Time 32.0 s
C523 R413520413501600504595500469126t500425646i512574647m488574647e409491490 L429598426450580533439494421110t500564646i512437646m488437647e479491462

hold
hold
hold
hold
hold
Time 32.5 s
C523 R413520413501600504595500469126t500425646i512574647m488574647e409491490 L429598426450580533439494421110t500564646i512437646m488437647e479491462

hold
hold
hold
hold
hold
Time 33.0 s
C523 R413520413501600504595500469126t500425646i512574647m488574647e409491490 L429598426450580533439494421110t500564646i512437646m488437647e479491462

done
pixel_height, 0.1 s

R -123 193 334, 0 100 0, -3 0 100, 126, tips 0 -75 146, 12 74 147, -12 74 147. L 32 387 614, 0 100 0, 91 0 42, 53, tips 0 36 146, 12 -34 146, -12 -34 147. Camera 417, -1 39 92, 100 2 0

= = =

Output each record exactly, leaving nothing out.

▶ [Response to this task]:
Time 32.0 s
C523 R413520413501600504595500469126t500425646i512574647m488574647e409491490 L429598426450580533439494421110t500564646i512437646m488437647e479491462

hold
hold
hold
hold
hold
Time 32.5 s
C523 R413520413501600504595500469126t500425646i512574647m488574647e409491490 L429598426450580533439494421110t500564646i512437646m488437647e479491462

hold
hold
hold
hold
hold
Time 33.0 s
C523 R413520413501600504595500469126t500425646i512574647m488574647e409491490 L429598426450580533439494421110t500564646i512437646m488437647e479491462

done
pixel_height, 0.1 s

R -123 193 334, 0 100 0, -3 0 100, 126, tips 0 -75 146, 12 74 147, -12 74 147. L 32 387 614, 0 100 0, 91 0 42, 53, tips 0 36 146, 12 -34 146, -12 -34 147. Camera 417, -1 39 92, 100 2 0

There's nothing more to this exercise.